Most of the homeless in the Olde Richmond area
seem to be transitory. They pass through the area from various parts of
Kensington and then retreat elsewhere but they are rarely stationary. They are
more like vagabonds on an eternal quest. The danger of a permanent tent city in
Cione Field is about as real as an alien invasion near St. Anne’s cemetery. The
doggy do problem can also be managed if people who saw dog walkers not cleaning
up after their dogs would issue forceful reminders. They used to call this
making a “Citizen’s arrest.”
I doubt whether Cione Playground’s original
designers envisioned the field as a private-only lock down zone for special
recreational activities. Ideally, the Cione fence needs to come down, and the area
needs to be opened like Campbell Square
in Port Richmond and filled with park benches. Area schools should really be responsible
for their own practice fields and not impact a residential area with
restrictions based on their own selfish needs.
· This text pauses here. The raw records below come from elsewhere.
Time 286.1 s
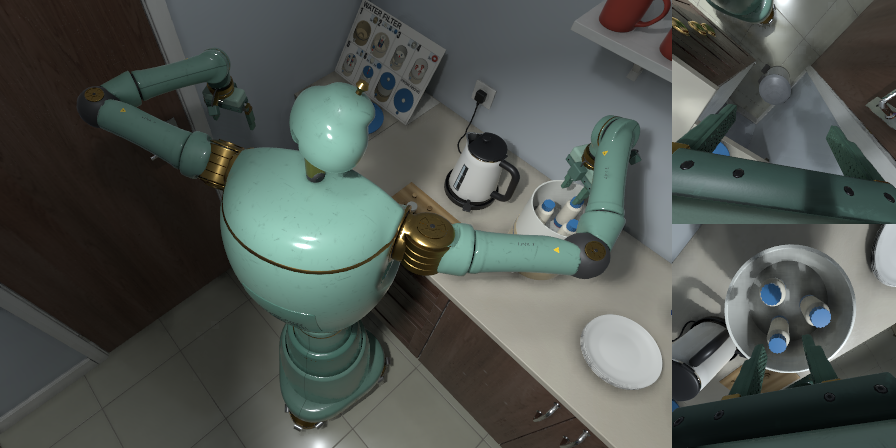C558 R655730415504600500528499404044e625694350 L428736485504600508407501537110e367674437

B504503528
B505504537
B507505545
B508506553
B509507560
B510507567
“Beginning around 1990, many city and town councils began
forcing developers to add open space to their projects,” writes Paul M. Sherec
in The Benefits of Parks. “Still, these open spaces are often effectively
off-limits to the general public; in the vast sprawl around Las Vegas, for
example, the newer subdivisions often have open space at their centers, but
these spaces are hidden inside a labyrinth of winding streets. Residents of
older, low- and middle-income neighborhoods have to get in their cars (if they
have one) and drive to find recreation space.”
So, let’s remove
the padlocks from Cione Field and stop living like we’re in a re-militarized
zone somewhere in the Middle East .
Let’s put the real
meaning of community back into Cione Field.